Ce matin, j'ai pris le métro direction Montmartre. Une fois sorti de la station Abbesses, j'ai senti l'odeur des croissants chauds mêlée à celle, plus surprenante, de la peinture fraîche. Un atelier de restauration venait d'ouvrir ses portes sur la rue Ravignan. J'ai observé un artisan badigeonner une porte en bois massif, geste après geste, avec une précision presque hypnotique. Il portait un tablier maculé de bleu cobalt et fredonnait une mélodie que je n'ai pas reconnue.

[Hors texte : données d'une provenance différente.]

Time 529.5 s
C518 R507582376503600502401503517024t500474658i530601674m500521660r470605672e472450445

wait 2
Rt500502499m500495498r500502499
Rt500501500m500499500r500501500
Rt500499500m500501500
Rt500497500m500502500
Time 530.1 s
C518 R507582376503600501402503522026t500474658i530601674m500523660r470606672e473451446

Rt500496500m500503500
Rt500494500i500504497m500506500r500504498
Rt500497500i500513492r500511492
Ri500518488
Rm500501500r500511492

J'ai continué ma montée vers la place du Tertre, où les portraitistes installaient déjà leurs chevalets. Une femme aux cheveux gris tirait un caddie rempli de châssis entoilés. Elle s'est arrêtée pour reprendre son souffle, et j'ai remarqué qu'elle portait des baskets fluo sous une longue jupe vintage. Ce contraste m'a fait sourire. J'ai pensé qu'il y avait quelque chose de touchant dans cette façon d'associer le confort moderne à l'élégance du passé.

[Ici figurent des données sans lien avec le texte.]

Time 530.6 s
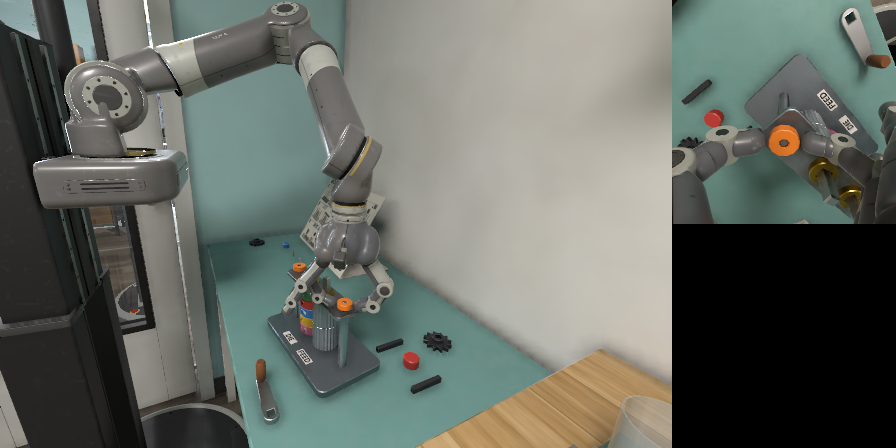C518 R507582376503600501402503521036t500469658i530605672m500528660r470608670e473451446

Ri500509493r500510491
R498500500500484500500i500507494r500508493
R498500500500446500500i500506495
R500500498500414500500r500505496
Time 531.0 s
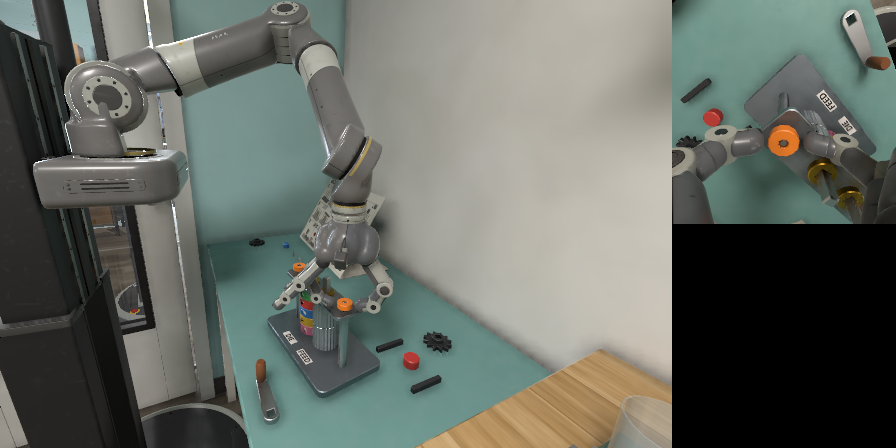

Un peu plus haut, j'ai fait une petite erreur: j'ai voulu prendre un raccourci par les escaliers de la rue Chappe, pensant gagner du temps. Résultat, je me suis retrouvé face à un chantier bloqué par des palissades métalliques. J'ai dû faire demi-tour et emprunter un autre chemin, ce qui m'a finalement permis de découvrir une ruelle étroite bordée de glycines en fleur. Leur parfum sucré flottait dans l'air frais du matin. Sans cette erreur, je serais passé à côté.